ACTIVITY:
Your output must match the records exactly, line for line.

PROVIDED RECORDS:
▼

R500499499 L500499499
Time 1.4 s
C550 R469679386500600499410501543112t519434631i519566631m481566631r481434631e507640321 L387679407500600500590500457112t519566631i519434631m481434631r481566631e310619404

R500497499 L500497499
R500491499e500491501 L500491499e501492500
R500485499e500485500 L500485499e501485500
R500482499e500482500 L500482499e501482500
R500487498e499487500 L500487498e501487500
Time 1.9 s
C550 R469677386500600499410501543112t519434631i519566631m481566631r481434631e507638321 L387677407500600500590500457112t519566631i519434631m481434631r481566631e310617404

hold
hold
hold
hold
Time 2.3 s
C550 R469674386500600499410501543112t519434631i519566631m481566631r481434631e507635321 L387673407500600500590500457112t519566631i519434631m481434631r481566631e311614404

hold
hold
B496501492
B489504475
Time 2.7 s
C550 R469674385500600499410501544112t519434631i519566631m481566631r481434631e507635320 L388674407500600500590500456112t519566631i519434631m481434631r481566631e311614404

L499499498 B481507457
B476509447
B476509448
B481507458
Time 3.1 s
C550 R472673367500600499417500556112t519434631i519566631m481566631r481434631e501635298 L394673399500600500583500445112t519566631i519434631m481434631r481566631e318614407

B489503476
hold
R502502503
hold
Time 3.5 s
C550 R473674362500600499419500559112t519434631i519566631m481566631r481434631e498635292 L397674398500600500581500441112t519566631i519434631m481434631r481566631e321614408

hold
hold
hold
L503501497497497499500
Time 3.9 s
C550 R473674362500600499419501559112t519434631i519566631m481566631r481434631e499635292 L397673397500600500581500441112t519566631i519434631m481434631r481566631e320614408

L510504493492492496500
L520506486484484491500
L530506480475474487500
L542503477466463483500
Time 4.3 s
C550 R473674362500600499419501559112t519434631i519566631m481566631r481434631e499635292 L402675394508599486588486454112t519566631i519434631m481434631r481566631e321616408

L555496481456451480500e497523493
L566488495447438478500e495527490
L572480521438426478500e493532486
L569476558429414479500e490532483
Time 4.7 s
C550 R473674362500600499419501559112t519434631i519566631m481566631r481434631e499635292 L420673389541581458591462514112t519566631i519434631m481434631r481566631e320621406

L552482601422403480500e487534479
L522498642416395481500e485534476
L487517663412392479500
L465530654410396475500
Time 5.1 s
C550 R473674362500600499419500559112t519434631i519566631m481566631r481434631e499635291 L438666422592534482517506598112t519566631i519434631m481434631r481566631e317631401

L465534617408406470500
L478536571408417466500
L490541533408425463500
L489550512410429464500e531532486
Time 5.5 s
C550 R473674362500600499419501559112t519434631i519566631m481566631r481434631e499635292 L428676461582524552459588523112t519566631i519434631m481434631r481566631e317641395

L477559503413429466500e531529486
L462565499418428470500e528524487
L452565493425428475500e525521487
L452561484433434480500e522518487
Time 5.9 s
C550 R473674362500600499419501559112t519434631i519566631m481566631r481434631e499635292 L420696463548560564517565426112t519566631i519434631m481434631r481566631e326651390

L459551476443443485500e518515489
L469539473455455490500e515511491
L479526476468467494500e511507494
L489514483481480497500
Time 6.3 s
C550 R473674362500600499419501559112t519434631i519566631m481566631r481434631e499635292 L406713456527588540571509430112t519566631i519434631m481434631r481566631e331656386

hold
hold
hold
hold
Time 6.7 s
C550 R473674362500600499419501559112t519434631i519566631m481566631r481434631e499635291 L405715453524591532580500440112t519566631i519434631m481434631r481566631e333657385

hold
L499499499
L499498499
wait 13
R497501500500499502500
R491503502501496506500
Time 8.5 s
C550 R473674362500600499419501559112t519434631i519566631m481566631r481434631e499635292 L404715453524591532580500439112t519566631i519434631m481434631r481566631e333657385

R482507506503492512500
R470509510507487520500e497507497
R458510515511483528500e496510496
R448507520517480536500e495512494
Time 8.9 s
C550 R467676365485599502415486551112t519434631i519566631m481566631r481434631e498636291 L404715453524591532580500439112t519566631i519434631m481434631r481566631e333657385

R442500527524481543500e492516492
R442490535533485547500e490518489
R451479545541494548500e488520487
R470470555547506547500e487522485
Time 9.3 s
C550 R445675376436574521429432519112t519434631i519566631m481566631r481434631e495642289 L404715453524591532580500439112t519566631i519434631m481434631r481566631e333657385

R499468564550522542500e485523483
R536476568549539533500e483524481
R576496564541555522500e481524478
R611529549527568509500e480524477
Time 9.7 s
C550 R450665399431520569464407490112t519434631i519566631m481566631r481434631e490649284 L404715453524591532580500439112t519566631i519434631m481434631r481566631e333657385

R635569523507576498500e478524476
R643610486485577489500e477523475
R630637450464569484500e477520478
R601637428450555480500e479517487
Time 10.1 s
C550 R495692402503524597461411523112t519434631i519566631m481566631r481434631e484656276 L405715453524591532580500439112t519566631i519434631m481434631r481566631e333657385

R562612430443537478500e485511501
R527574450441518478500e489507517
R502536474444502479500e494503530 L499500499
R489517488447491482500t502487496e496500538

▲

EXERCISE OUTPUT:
R500499499 L500499499
Time 1.4 s
C550 R469679386500600499410501543112t519434631i519566631m481566631r481434631e507640321 L387679407500600500590500457112t519566631i519434631m481434631r481566631e310619404

R500497499 L500497499
R500491499e500491501 L500491499e501492500
R500485499e500485500 L500485499e501485500
R500482499e500482500 L500482499e501482500
R500487498e499487500 L500487498e501487500
Time 1.9 s
C550 R469677386500600499410501543112t519434631i519566631m481566631r481434631e507638321 L387677407500600500590500457112t519566631i519434631m481434631r481566631e310617404

hold
hold
hold
hold
Time 2.3 s
C550 R469674386500600499410501543112t519434631i519566631m481566631r481434631e507635321 L387673407500600500590500457112t519566631i519434631m481434631r481566631e311614404

hold
hold
B496501492
B489504475
Time 2.7 s
C550 R469674385500600499410501544112t519434631i519566631m481566631r481434631e507635320 L388674407500600500590500456112t519566631i519434631m481434631r481566631e311614404

L499499498 B481507457
B476509447
B476509448
B481507458
Time 3.1 s
C550 R472673367500600499417500556112t519434631i519566631m481566631r481434631e501635298 L394673399500600500583500445112t519566631i519434631m481434631r481566631e318614407

B489503476
hold
R502502503
hold
Time 3.5 s
C550 R473674362500600499419500559112t519434631i519566631m481566631r481434631e498635292 L397674398500600500581500441112t519566631i519434631m481434631r481566631e321614408

hold
hold
hold
L503501497497497499500
Time 3.9 s
C550 R473674362500600499419501559112t519434631i519566631m481566631r481434631e499635292 L397673397500600500581500441112t519566631i519434631m481434631r481566631e320614408

L510504493492492496500
L520506486484484491500
L530506480475474487500
L542503477466463483500
Time 4.3 s
C550 R473674362500600499419501559112t519434631i519566631m481566631r481434631e499635292 L402675394508599486588486454112t519566631i519434631m481434631r481566631e321616408

L555496481456451480500e497523493
L566488495447438478500e495527490
L572480521438426478500e493532486
L569476558429414479500e490532483
Time 4.7 s
C550 R473674362500600499419501559112t519434631i519566631m481566631r481434631e499635292 L420673389541581458591462514112t519566631i519434631m481434631r481566631e320621406

L552482601422403480500e487534479
L522498642416395481500e485534476
L487517663412392479500
L465530654410396475500
Time 5.1 s
C550 R473674362500600499419500559112t519434631i519566631m481566631r481434631e499635291 L438666422592534482517506598112t519566631i519434631m481434631r481566631e317631401

L465534617408406470500
L478536571408417466500
L490541533408425463500
L489550512410429464500e531532486
Time 5.5 s
C550 R473674362500600499419501559112t519434631i519566631m481566631r481434631e499635292 L428676461582524552459588523112t519566631i519434631m481434631r481566631e317641395

L477559503413429466500e531529486
L462565499418428470500e528524487
L452565493425428475500e525521487
L452561484433434480500e522518487
Time 5.9 s
C550 R473674362500600499419501559112t519434631i519566631m481566631r481434631e499635292 L420696463548560564517565426112t519566631i519434631m481434631r481566631e326651390

L459551476443443485500e518515489
L469539473455455490500e515511491
L479526476468467494500e511507494
L489514483481480497500
Time 6.3 s
C550 R473674362500600499419501559112t519434631i519566631m481566631r481434631e499635292 L406713456527588540571509430112t519566631i519434631m481434631r481566631e331656386

hold
hold
hold
hold
Time 6.7 s
C550 R473674362500600499419501559112t519434631i519566631m481566631r481434631e499635291 L405715453524591532580500440112t519566631i519434631m481434631r481566631e333657385

hold
L499499499
L499498499
wait 13
R497501500500499502500
R491503502501496506500
Time 8.5 s
C550 R473674362500600499419501559112t519434631i519566631m481566631r481434631e499635292 L404715453524591532580500439112t519566631i519434631m481434631r481566631e333657385

R482507506503492512500
R470509510507487520500e497507497
R458510515511483528500e496510496
R448507520517480536500e495512494
Time 8.9 s
C550 R467676365485599502415486551112t519434631i519566631m481566631r481434631e498636291 L404715453524591532580500439112t519566631i519434631m481434631r481566631e333657385

R442500527524481543500e492516492
R442490535533485547500e490518489
R451479545541494548500e488520487
R470470555547506547500e487522485
Time 9.3 s
C550 R445675376436574521429432519112t519434631i519566631m481566631r481434631e495642289 L404715453524591532580500439112t519566631i519434631m481434631r481566631e333657385

R499468564550522542500e485523483
R536476568549539533500e483524481
R576496564541555522500e481524478
R611529549527568509500e480524477
Time 9.7 s
C550 R450665399431520569464407490112t519434631i519566631m481566631r481434631e490649284 L404715453524591532580500439112t519566631i519434631m481434631r481566631e333657385

R635569523507576498500e478524476
R643610486485577489500e477523475
R630637450464569484500e477520478
R601637428450555480500e479517487
Time 10.1 s
C550 R495692402503524597461411523112t519434631i519566631m481566631r481434631e484656276 L405715453524591532580500439112t519566631i519434631m481434631r481566631e333657385

R562612430443537478500e485511501
R527574450441518478500e489507517
R502536474444502479500e494503530 L499500499
R489517488447491482500t502487496e496500538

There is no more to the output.